O estudo de 111 páginas mostra que as emissões de gás carbônico, principal responsável pelo aquecimento global, aumentaram 36% no mesmo período, sendo que 80% deste acréscimo vêm de 19 países. O Pnuma revela que a temperatura global aumentou 0,4 graus Celsius, ao mesmo tempo em que o número de catástrofes reportadas anualmente dobrou, passando de 200 para aproximadamente 400. E o nível do mar tem aumentado cerca de 2,5mm por ano desde 1992.
O uso acelerado de recursos naturais é um alerta para Humanidade, que pode ter que enfrentar a exaustão de recursos estratégicos, afirma o coordenador dos cursos de pós-graduação em gestão ambiental da Escola Politécnica da UFRJ, Haroldo Mattos de Lemos.
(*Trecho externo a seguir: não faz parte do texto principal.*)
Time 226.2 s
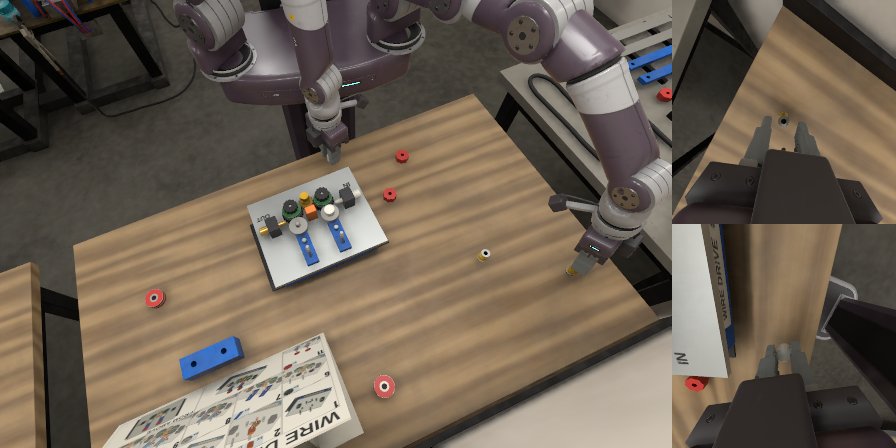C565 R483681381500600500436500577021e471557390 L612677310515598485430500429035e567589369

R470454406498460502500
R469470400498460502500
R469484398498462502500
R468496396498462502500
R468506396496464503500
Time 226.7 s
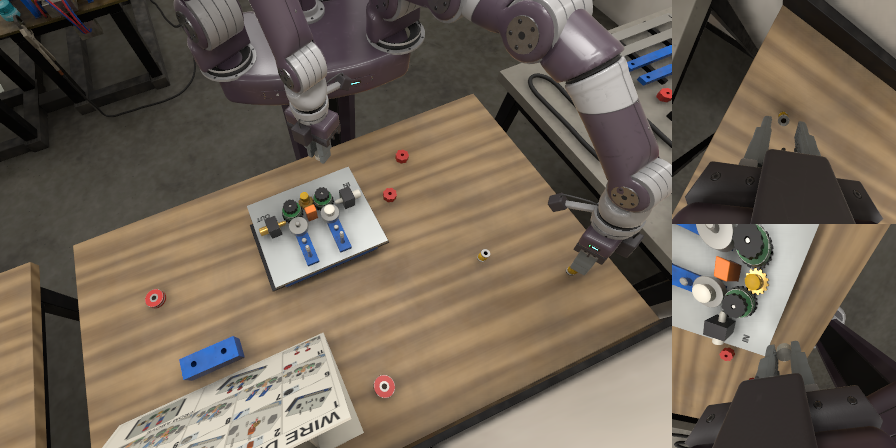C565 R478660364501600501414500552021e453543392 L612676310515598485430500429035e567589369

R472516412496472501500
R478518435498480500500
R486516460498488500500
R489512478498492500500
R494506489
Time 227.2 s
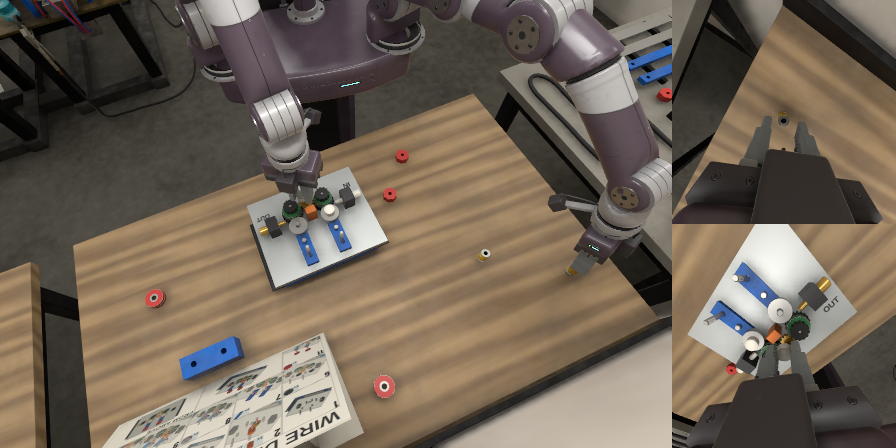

Ele ressalta que o homem precisa dar uma resposta rápida ao problema.
- O crescimento do Produto Interno Bruto dos países é acompanhado do aumento do consumo de recursos naturais - explicou Haroldo. - Um dos únicos países que descolou uma curva de crescimento da outra foi a Alemanha, que conseguiu apresentar mais eficiência energética.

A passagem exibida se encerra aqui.